The analysis did not include late effects that occurred between days 100 and 365.

At 3 years, significantly fewer umbilical cord blood recipients had bone loss than HLA-matched unrelated donor recipients (1.1% vs. 11%; P = .001), as well as fewer cardiac problems (0% vs. 3.9%; P = .005).

The 3-year overall chronic GVHD rate was 66%. The 3-year chronic GVHD rate appeared lowest among umbilical cord blood recipients (40%) and highest for mismatched unrelated donor recipients (82%; P < .0001).

Researchers observed no differences between groups in psychological, orthopedic, pulmonary, hypogonadism or infectious issues.

The response rate for patient-reported questionnaires was 45% over a median follow-up of 35 months. Questionnaires showed there was no difference in physical and mental functioning as measured by the 36-Item Short Form Health Survey, and no difference in self-reported Karnofsky scores between all groups.
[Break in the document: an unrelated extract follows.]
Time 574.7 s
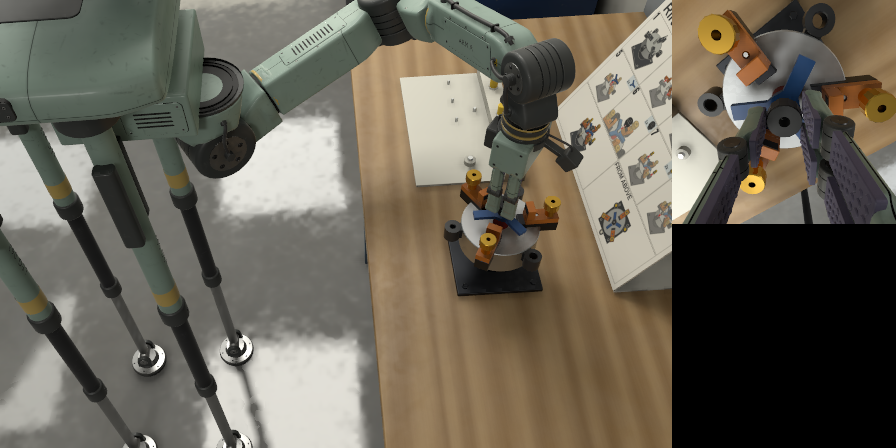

Recipients of umbilical cord blood and haploidentical grafts appeared less likely to report taking steroids for chronic GVHD (P < .0001).

Limitations of the study included heterogeneity between groups and lack of power due to the size of the umbilical cord blood, haploidentical and mismatched unrelated donor groups compared with the matched related and HLA-matched unrelated donor groups, Salit said.
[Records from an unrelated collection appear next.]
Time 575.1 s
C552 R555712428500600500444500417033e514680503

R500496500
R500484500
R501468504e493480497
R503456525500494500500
“Continued accrual and follow-up of these groups is ongoing,” Salit said. “A randomized trial is ideal but expensive, and other centers may not collect late effects/patient-reported outcomes or compare all donor sources.” – by Melinda Stevens

 

Reference:

Salit RB, et al. Abstract 12. Presented at: BMT Tandem Meetings; Feb. 21-25, 2018; Salt Lake City.

 

Disclosures: HemOnc Today could not confirm the authors’ relevant financial disclosures at the time of reporting.